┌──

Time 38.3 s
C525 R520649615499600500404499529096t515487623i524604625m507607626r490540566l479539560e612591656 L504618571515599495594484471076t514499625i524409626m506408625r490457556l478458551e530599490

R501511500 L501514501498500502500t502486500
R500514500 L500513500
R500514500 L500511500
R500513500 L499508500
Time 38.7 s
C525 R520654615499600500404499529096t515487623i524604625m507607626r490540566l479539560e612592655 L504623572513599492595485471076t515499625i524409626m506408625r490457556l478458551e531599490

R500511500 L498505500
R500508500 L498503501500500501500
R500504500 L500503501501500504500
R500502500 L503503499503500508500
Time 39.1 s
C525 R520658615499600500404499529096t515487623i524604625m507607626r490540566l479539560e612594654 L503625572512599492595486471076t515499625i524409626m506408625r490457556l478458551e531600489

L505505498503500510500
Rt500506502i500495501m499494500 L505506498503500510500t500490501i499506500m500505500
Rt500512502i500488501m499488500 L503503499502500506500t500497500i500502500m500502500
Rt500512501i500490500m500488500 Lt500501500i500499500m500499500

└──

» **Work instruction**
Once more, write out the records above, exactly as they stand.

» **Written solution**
Time 38.3 s
C525 R520649615499600500404499529096t515487623i524604625m507607626r490540566l479539560e612591656 L504618571515599495594484471076t514499625i524409626m506408625r490457556l478458551e530599490

R501511500 L501514501498500502500t502486500
R500514500 L500513500
R500514500 L500511500
R500513500 L499508500
Time 38.7 s
C525 R520654615499600500404499529096t515487623i524604625m507607626r490540566l479539560e612592655 L504623572513599492595485471076t515499625i524409626m506408625r490457556l478458551e531599490

R500511500 L498505500
R500508500 L498503501500500501500
R500504500 L500503501501500504500
R500502500 L503503499503500508500
Time 39.1 s
C525 R520658615499600500404499529096t515487623i524604625m507607626r490540566l479539560e612594654 L503625572512599492595486471076t515499625i524409626m506408625r490457556l478458551e531600489

L505505498503500510500
Rt500506502i500495501m499494500 L505506498503500510500t500490501i499506500m500505500
Rt500512502i500488501m499488500 L503503499502500506500t500497500i500502500m500502500
Rt500512501i500490500m500488500 Lt500501500i500499500m500499500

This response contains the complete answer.